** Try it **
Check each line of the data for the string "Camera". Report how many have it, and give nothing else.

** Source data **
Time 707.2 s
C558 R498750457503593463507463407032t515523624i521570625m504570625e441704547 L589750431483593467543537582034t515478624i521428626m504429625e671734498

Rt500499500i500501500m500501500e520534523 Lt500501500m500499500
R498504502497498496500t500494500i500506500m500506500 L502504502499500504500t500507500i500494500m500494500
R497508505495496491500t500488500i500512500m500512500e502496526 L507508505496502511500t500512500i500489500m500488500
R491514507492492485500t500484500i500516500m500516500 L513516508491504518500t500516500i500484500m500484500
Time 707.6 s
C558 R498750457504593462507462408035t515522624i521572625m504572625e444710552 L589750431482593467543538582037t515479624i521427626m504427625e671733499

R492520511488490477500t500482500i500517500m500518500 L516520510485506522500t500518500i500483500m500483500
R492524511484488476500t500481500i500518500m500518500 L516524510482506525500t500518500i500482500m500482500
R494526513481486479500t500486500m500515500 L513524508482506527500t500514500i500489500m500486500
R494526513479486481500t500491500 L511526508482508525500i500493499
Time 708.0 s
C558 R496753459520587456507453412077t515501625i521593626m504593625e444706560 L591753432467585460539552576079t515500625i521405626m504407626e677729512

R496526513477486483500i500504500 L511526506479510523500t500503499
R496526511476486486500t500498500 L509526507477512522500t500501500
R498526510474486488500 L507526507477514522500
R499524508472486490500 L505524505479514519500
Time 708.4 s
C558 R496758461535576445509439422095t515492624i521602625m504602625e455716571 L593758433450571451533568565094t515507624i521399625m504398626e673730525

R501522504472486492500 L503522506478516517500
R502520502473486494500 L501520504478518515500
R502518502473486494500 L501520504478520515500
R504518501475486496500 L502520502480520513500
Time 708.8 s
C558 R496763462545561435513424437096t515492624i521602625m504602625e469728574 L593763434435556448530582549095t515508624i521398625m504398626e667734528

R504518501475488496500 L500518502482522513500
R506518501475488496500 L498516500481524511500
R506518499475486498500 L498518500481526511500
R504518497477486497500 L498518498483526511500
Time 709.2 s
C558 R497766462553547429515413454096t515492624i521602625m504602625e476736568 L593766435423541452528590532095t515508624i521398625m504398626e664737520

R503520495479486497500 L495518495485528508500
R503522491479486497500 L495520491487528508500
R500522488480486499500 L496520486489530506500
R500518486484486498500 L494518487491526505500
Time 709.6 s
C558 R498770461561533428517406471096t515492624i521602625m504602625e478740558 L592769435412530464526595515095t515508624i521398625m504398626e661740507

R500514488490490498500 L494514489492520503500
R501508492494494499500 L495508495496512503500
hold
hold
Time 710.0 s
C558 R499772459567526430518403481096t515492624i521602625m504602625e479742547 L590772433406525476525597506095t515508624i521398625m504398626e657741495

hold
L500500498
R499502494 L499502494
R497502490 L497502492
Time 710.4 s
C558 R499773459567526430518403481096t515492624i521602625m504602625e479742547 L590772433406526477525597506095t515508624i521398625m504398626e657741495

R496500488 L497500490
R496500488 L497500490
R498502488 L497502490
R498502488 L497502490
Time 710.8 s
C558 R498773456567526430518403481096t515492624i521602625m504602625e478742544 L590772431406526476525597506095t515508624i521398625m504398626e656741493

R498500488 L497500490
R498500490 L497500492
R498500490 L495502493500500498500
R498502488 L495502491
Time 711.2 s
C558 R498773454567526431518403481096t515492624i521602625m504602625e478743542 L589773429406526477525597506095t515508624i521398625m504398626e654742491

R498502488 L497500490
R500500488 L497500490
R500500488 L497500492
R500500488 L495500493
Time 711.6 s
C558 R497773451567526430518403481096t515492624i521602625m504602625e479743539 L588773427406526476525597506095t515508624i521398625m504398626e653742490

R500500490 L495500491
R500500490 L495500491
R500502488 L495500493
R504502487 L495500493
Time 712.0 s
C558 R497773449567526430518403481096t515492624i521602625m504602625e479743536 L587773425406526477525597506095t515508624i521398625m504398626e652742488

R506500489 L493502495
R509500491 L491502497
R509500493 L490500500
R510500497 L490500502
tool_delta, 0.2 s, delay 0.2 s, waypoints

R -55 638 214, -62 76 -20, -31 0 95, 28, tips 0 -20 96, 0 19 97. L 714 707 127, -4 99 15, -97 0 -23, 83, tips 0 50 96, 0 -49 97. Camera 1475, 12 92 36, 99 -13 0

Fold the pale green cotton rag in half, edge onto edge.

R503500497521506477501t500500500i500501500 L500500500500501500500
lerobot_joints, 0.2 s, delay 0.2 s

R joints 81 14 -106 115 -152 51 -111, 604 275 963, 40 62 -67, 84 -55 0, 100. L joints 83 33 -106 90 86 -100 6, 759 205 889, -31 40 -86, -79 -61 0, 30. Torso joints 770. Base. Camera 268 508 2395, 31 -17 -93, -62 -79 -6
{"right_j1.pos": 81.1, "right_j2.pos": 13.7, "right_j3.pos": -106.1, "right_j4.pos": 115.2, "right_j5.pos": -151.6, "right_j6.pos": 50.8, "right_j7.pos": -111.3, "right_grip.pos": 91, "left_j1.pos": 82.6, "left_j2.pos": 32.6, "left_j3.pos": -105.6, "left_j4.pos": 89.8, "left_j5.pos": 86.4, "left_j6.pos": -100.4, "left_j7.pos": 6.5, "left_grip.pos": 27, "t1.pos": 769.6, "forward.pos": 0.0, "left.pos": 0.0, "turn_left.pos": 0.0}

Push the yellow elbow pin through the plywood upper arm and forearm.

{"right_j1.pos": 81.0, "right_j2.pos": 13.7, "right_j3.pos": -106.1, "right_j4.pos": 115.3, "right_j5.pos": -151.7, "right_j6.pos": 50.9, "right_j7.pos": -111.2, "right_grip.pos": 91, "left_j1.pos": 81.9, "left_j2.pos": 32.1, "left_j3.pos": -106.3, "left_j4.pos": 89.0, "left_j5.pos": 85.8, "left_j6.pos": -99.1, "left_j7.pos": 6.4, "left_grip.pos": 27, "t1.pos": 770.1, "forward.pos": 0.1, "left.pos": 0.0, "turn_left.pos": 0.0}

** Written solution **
2